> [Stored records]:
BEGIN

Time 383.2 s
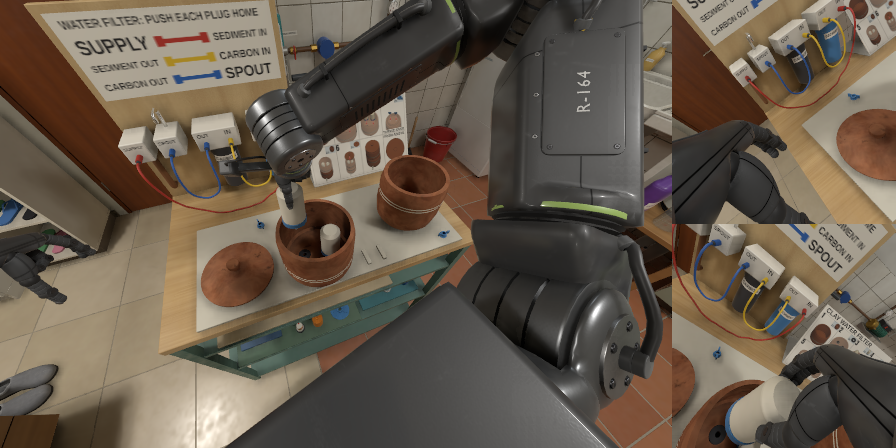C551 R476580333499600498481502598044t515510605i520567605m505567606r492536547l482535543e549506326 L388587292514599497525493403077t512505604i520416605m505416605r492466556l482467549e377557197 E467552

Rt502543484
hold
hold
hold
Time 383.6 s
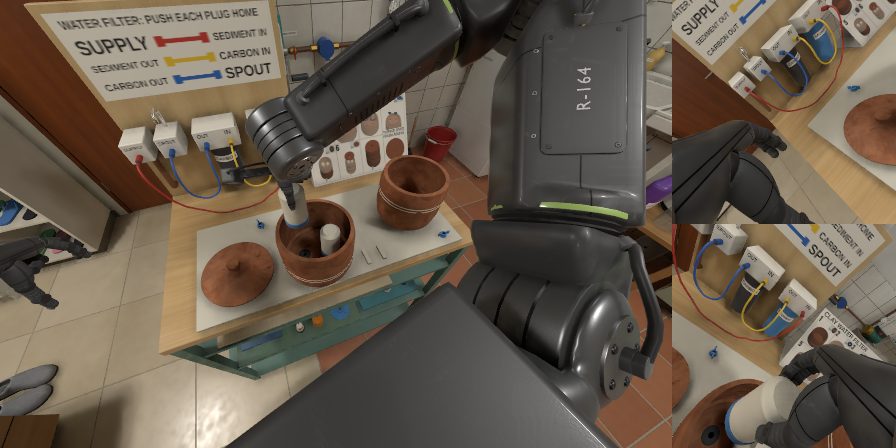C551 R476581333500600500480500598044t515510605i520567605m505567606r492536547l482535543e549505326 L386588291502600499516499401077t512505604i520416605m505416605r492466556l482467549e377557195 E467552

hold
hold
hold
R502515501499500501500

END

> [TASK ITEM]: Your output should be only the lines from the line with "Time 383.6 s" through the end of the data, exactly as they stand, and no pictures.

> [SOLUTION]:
Time 383.6 s
C551 R476581333500600500480500598044t515510605i520567605m505567606r492536547l482535543e549505326 L386588291502600499516499401077t512505604i520416605m505416605r492466556l482467549e377557195 E467552

hold
hold
hold
R502515501499500501500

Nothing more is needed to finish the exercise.